Storage Class Memory and Phase-change Memory

The following information is derived from public disclosures and public conversations I've had with company representatives at Flash Memory Summit 2016. None of this information was shared with me in confidence.

3D XPoint / Intel Optane / Micron QuantX

Intel and Micron have been cagey about their 3D XPoint non-volatile, byte-addressable memory technology. Although there is lots of speculation about the actual materials technology under the hood, it sounds like it is based on a phase-change memory (PCM) technology. It uses chalcogenides but, unlike other "conductive-bridge" or "filamentary" PCM technologies, it uses a bulk switching phenomenon to store its data. In principle, this would increase the endurance of the cells.

It is more energy efficient than DRAM due to its nonvolatility, and Intel has stated that it consumes between 0.3 and 0.5 pJ per bit to move data, which I believe is ~2x less power than standard DRAM. Also unlike DRAM, 3D XPoint is also purported to be truly byte addressable and not require that an entire page of DRAM be powered to read a single byte.
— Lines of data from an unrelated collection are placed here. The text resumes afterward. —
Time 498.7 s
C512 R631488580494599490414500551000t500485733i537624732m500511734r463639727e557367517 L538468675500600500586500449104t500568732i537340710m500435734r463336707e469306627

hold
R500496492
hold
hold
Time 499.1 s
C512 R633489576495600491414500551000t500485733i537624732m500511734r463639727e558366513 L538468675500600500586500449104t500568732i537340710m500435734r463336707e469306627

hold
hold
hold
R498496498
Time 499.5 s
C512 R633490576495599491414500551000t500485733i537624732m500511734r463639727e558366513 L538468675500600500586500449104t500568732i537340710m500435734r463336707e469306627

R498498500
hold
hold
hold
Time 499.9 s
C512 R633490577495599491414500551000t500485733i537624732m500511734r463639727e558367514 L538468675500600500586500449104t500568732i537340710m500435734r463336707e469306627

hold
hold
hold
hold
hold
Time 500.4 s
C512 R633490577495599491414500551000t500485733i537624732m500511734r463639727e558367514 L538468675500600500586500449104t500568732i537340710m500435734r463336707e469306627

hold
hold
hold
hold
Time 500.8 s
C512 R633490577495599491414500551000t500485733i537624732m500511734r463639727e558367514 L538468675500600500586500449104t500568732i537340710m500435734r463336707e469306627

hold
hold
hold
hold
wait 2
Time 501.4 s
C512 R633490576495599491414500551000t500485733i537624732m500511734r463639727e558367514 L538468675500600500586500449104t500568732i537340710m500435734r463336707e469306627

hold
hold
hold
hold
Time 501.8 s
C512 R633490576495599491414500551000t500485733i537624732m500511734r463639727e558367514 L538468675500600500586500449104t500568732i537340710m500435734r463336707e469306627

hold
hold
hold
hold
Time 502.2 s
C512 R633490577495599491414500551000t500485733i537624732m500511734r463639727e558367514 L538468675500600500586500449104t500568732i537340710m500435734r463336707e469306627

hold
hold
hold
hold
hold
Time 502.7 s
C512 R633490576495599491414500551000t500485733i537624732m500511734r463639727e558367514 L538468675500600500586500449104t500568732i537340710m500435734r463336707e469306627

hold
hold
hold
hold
However, its latency to the CPU is substantially higher than DRAM, with public numbers for 3D XPoint reflecting about 4 μsec at the hardware level, compared to 0.1 μsec for DRAM.

3D XPoint is manufactured using a 20 nm lithographic process, but because it does not rely on electrons to store state, it can be scaled down beyond the breakdown point of conventional NAND.

Crossbar

Crossbar is a filamentary PCM technology where each cell, built on a 40 nm lithographic process of "CMOS-friendly" (but proprietary) materials, has a 1 or 0 state depending on the presence of a 5 nm metal filament that is grown or destroyed through an α-Si crystal. Its signal-to-noise ratio improves as the lithography is scaled down, unlike NAND, so process shrinks below today's 40 nm process gives the technology runway.